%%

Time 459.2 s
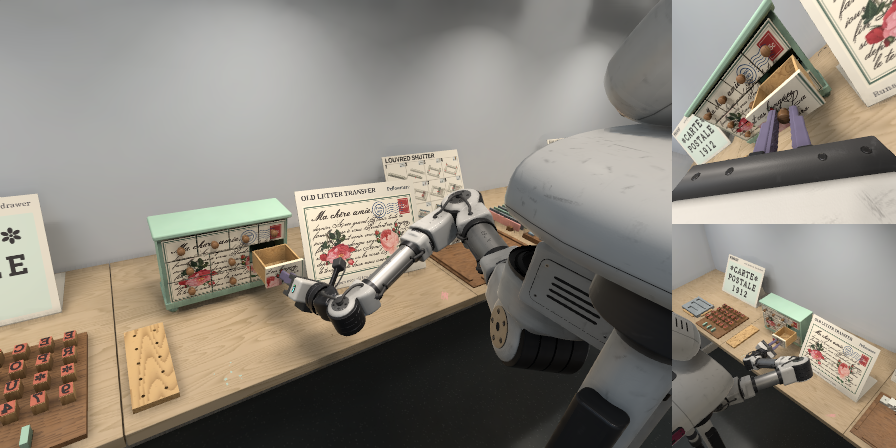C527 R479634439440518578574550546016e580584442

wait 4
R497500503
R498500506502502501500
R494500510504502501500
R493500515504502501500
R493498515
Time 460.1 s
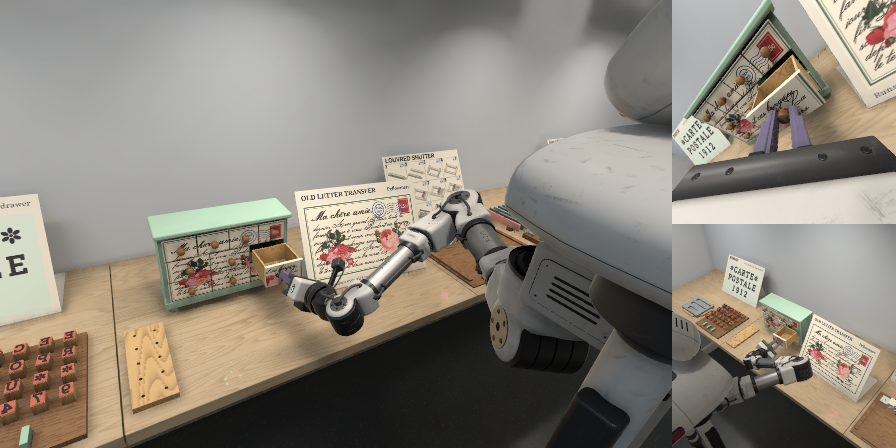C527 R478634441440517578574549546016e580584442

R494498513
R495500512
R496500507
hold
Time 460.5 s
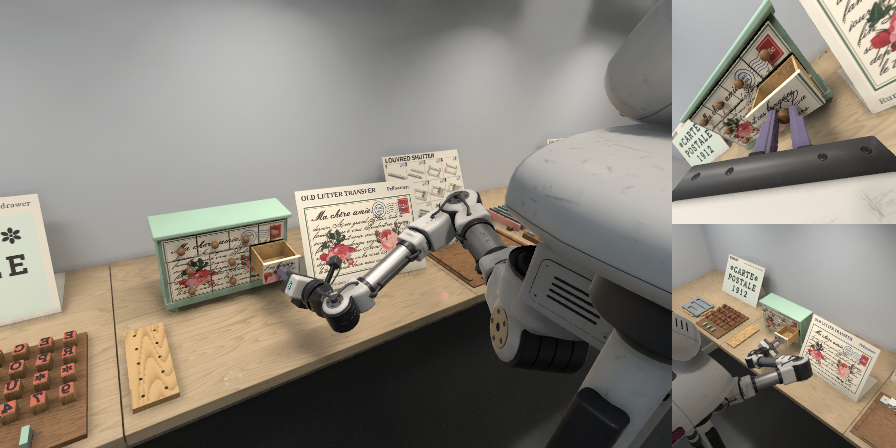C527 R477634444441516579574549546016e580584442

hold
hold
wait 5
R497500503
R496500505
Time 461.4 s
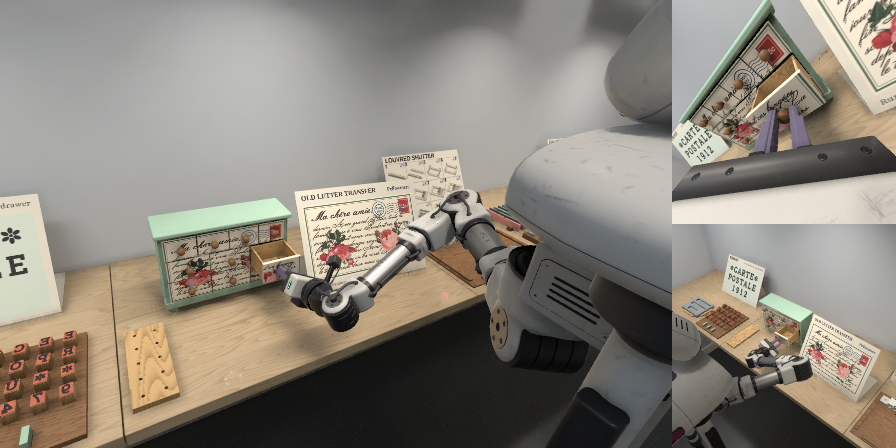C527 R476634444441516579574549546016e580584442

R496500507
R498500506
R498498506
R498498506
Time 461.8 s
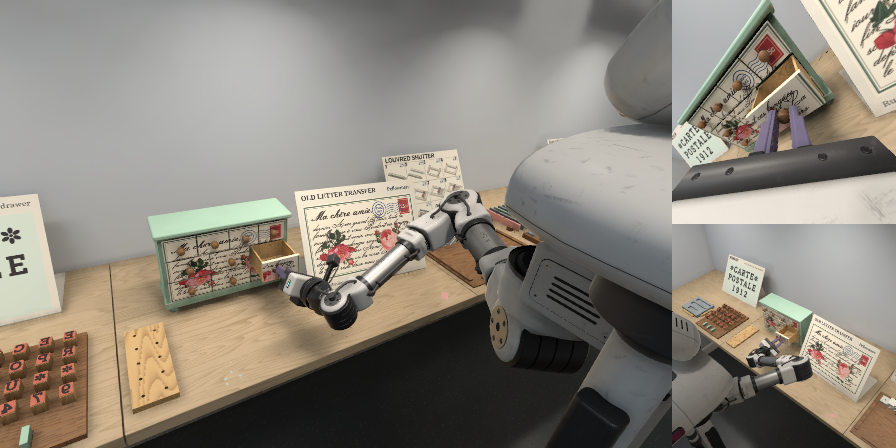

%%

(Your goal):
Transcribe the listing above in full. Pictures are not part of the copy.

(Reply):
Time 459.2 s
C527 R479634439440518578574550546016e580584442

wait 4
R497500503
R498500506502502501500
R494500510504502501500
R493500515504502501500
R493498515
Time 460.1 s
C527 R478634441440517578574549546016e580584442

R494498513
R495500512
R496500507
hold
Time 460.5 s
C527 R477634444441516579574549546016e580584442

hold
hold
wait 5
R497500503
R496500505
Time 461.4 s
C527 R476634444441516579574549546016e580584442

R496500507
R498500506
R498498506
R498498506
Time 461.8 s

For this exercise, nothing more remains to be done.